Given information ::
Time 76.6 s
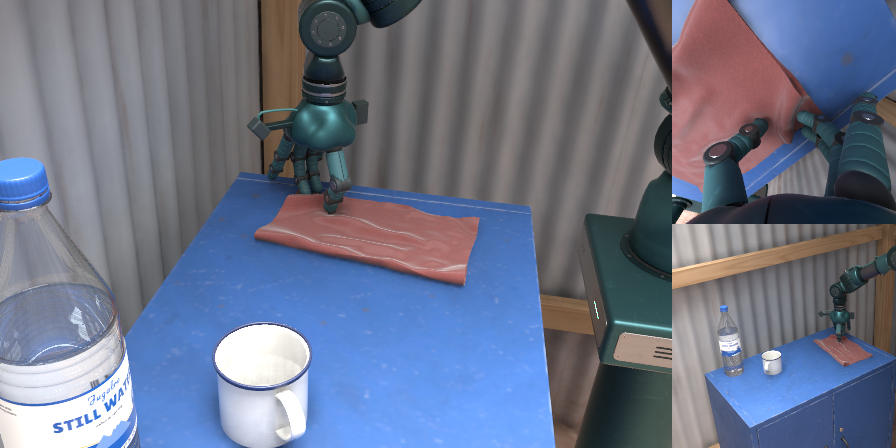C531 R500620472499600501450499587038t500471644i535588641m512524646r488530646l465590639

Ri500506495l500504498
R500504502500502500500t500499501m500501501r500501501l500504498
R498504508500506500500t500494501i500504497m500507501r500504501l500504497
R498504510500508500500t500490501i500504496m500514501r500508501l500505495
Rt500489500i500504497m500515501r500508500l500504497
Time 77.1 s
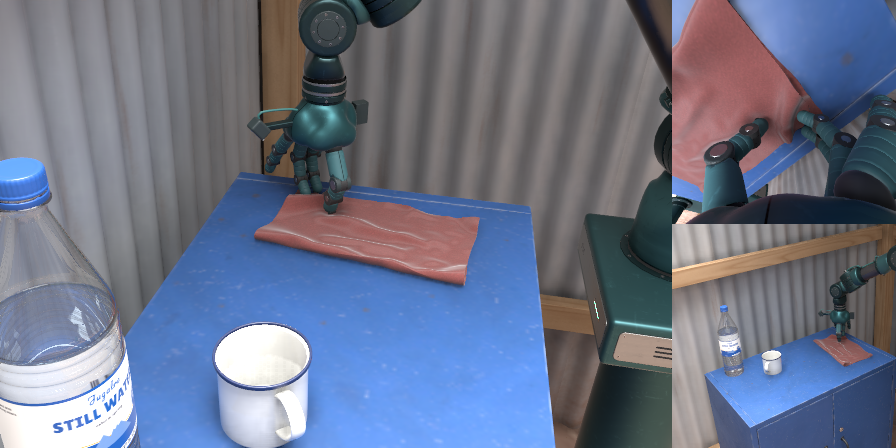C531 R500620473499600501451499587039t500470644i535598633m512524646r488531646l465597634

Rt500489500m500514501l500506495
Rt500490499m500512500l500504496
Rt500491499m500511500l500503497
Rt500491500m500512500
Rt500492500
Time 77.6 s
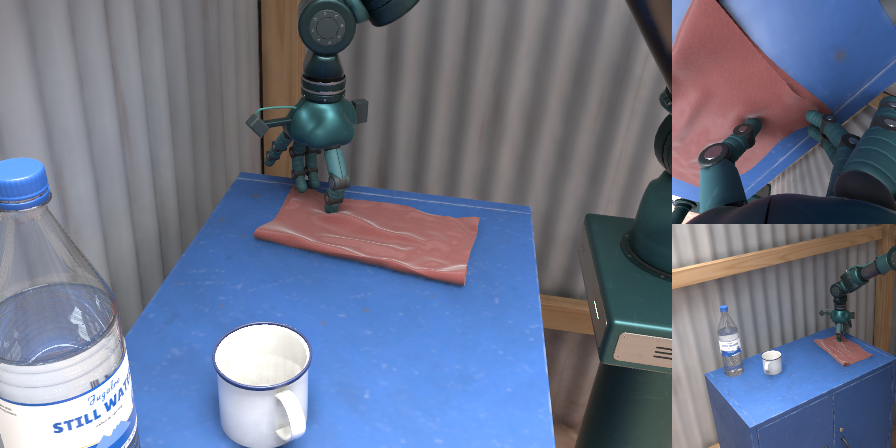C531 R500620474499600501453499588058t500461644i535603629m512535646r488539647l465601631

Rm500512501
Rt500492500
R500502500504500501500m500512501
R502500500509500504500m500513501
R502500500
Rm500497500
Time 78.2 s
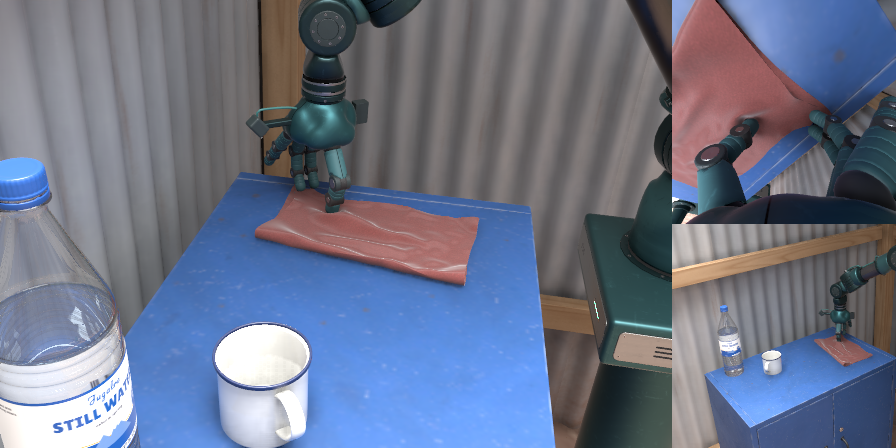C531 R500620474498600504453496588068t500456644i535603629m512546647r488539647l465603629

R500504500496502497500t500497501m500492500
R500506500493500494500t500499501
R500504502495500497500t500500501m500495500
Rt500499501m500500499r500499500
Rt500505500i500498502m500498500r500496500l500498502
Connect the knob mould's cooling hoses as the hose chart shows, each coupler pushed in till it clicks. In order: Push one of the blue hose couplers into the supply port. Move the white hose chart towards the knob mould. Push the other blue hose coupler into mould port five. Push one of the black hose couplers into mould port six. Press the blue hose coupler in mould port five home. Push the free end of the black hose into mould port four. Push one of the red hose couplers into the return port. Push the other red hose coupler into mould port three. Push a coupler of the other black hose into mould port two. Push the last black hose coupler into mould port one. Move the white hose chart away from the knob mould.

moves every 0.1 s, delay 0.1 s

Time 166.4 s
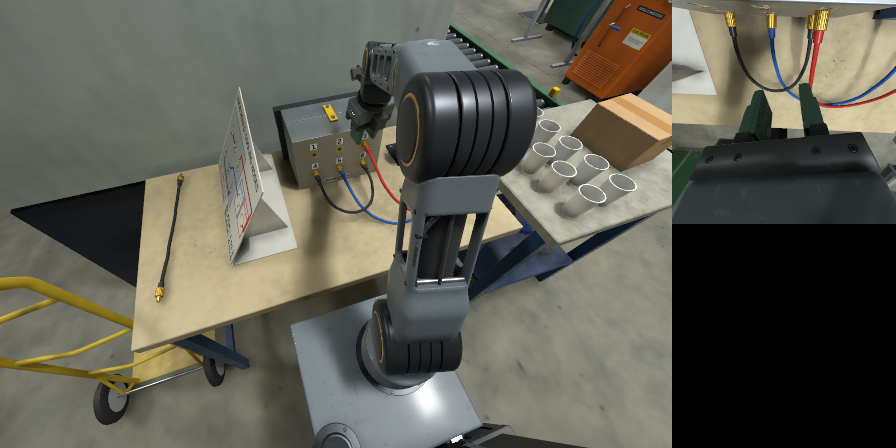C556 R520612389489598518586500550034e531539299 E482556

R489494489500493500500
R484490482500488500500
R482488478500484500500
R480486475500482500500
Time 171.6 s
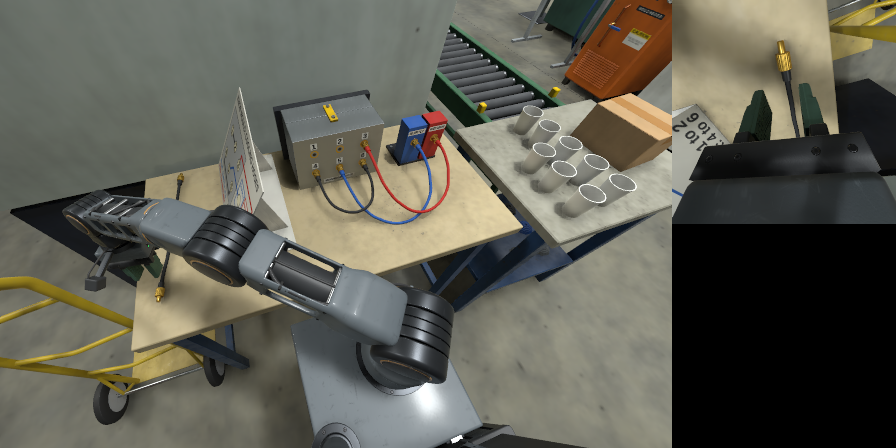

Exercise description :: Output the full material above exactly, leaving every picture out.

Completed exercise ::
Time 76.6 s
C531 R500620472499600501450499587038t500471644i535588641m512524646r488530646l465590639

Ri500506495l500504498
R500504502500502500500t500499501m500501501r500501501l500504498
R498504508500506500500t500494501i500504497m500507501r500504501l500504497
R498504510500508500500t500490501i500504496m500514501r500508501l500505495
Rt500489500i500504497m500515501r500508500l500504497
Time 77.1 s
C531 R500620473499600501451499587039t500470644i535598633m512524646r488531646l465597634

Rt500489500m500514501l500506495
Rt500490499m500512500l500504496
Rt500491499m500511500l500503497
Rt500491500m500512500
Rt500492500
Time 77.6 s
C531 R500620474499600501453499588058t500461644i535603629m512535646r488539647l465601631

Rm500512501
Rt500492500
R500502500504500501500m500512501
R502500500509500504500m500513501
R502500500
Rm500497500
Time 78.2 s
C531 R500620474498600504453496588068t500456644i535603629m512546647r488539647l465603629

R500504500496502497500t500497501m500492500
R500506500493500494500t500499501
R500504502495500497500t500500501m500495500
Rt500499501m500500499r500499500
Rt500505500i500498502m500498500r500496500l500498502
Connect the knob mould's cooling hoses as the hose chart shows, each coupler pushed in till it clicks. In order: Push one of the blue hose couplers into the supply port. Move the white hose chart towards the knob mould. Push the other blue hose coupler into mould port five. Push one of the black hose couplers into mould port six. Press the blue hose coupler in mould port five home. Push the free end of the black hose into mould port four. Push one of the red hose couplers into the return port. Push the other red hose coupler into mould port three. Push a coupler of the other black hose into mould port two. Push the last black hose coupler into mould port one. Move the white hose chart away from the knob mould.

moves every 0.1 s, delay 0.1 s

Time 166.4 s
C556 R520612389489598518586500550034e531539299 E482556

R489494489500493500500
R484490482500488500500
R482488478500484500500
R480486475500482500500
Time 171.6 s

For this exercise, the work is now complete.